I was at the range today, shooting off an accumulation of what I call coffee can ammo: range pickups, misc. odds and ends, tarnished, aged ammo etc. The cal. was 9mm and the gun a Glock 34. One round refused to fully chamber and locked up the gun. Nothing I could do at the range would open the action until I got the gun on my work bench, put a dowl down the barrel and gave it several whacks with a hammer. I've never seen a gun so thoroughly locked. Yes, I know the trick of pushing the slide against a hard object but this didn't work and I didn't want to risk shearing off the front sight by really leaning into it.

As the senior firearms instructor for a federal agency, I've seen my share of factory defective ammo. These include inverted bullets, upside-down primers and occasionally, a tear in the case mouth, both with and without a portion of the case mouth folded inward, bulging the case. I also had one round, a .38 SPL, without a flash hole but there's no way to check for this.

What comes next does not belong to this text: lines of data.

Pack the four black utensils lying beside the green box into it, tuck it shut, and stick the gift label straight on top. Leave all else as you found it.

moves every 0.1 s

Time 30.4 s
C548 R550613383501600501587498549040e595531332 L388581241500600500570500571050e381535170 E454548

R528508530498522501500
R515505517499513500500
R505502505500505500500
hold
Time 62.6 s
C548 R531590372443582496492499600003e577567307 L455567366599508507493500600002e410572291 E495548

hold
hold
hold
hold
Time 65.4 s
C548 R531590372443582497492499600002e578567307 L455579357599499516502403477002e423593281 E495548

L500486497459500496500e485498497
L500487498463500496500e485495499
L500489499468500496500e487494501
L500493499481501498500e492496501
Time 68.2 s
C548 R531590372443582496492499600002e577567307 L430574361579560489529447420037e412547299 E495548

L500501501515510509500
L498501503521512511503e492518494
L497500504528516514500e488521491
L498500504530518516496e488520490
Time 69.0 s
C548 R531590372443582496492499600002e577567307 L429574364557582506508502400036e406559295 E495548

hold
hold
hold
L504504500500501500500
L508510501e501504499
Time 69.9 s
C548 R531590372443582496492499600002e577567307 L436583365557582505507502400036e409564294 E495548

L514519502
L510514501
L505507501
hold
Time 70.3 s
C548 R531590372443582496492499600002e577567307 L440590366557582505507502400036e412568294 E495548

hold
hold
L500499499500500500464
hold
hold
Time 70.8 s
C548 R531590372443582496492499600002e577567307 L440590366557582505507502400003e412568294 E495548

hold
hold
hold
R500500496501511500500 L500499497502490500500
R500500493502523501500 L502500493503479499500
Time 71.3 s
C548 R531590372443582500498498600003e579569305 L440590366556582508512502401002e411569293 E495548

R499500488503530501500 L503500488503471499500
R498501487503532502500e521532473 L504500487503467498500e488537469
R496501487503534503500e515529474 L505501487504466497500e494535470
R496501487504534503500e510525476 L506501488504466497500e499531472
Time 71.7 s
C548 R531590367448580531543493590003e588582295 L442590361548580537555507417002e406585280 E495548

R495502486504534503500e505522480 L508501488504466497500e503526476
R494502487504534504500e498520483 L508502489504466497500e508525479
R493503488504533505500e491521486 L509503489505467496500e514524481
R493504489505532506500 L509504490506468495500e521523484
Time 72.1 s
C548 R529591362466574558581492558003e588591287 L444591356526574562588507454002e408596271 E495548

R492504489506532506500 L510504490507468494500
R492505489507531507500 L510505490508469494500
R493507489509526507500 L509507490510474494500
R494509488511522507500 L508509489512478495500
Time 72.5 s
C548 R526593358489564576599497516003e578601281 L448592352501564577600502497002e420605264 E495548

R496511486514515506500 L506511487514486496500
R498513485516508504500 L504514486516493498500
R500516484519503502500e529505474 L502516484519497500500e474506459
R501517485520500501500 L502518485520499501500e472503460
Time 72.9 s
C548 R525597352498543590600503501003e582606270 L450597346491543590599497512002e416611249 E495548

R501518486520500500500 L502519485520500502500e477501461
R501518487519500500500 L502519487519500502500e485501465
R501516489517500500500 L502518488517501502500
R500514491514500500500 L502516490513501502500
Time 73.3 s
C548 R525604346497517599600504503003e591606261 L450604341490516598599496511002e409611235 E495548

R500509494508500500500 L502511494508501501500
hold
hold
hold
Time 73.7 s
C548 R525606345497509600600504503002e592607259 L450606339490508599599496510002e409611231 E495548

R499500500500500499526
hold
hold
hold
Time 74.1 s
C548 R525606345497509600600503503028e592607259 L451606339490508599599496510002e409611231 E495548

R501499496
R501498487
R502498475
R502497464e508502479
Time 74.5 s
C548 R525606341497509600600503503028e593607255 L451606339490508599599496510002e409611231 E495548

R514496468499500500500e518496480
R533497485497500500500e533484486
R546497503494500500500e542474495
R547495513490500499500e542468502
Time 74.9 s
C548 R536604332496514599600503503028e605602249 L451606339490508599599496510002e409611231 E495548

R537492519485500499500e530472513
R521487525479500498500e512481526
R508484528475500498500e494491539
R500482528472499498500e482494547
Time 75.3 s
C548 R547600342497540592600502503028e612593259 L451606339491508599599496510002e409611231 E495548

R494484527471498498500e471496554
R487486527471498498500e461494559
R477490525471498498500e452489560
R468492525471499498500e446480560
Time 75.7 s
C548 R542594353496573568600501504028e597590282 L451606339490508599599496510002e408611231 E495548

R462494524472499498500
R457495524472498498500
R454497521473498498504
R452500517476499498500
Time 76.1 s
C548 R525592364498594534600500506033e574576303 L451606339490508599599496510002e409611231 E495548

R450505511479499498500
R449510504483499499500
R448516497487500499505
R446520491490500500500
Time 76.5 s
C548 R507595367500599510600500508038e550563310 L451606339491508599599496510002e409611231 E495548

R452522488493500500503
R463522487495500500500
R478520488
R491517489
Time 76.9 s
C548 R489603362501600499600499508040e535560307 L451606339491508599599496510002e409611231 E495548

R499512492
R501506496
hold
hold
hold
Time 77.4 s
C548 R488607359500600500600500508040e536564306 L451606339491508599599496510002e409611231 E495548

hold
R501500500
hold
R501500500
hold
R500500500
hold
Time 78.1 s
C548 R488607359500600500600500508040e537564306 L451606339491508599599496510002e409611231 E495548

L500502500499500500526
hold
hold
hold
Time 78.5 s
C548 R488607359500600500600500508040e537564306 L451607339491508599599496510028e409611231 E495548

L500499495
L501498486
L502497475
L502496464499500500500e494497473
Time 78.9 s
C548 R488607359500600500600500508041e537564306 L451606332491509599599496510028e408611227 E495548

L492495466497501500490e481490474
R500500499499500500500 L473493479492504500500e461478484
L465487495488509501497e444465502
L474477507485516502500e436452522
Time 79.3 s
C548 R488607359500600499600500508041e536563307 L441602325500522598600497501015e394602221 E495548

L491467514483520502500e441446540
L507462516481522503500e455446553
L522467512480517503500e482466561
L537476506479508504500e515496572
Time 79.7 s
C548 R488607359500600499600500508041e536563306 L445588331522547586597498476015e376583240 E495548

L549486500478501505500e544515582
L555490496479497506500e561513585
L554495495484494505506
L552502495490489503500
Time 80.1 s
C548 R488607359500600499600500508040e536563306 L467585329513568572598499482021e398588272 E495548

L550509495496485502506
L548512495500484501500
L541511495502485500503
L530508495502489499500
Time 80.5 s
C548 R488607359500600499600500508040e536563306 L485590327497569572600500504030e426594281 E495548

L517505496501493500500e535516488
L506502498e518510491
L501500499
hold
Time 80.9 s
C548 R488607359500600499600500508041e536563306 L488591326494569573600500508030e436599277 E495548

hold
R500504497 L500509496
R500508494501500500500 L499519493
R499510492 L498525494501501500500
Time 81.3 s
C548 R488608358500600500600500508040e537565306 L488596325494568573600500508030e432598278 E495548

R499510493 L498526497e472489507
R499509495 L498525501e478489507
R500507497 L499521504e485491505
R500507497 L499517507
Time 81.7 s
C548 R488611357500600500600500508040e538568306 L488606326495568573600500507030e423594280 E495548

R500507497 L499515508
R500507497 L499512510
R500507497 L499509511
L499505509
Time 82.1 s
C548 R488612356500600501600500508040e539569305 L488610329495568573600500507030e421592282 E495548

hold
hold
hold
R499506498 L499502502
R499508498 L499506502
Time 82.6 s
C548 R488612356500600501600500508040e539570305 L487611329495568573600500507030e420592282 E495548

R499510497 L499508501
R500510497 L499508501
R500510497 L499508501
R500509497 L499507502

Anyone who carries should inspect his ammunition before loading it into magazines. But, there's two additional things you should do: using a clean barrel from your disassembled gun, chamber each round manually to insure full and easy chambering. Next, using a shell holder for your caliber and normally used in reloading, run each rim through the shell holder. You'll find that if the rim dimensions are out of spec in any way, you'll meet some resistance putting the shell in the holder or, the shell will refuse to enter. Such casings and live ammunition should be set aside for practice or discarded. As a reloader, I find about one round per 500 that will not easily enter the shell holder.

A little dilligence regarding ammunition reduces the chance of a stoppage when you need your gun the most.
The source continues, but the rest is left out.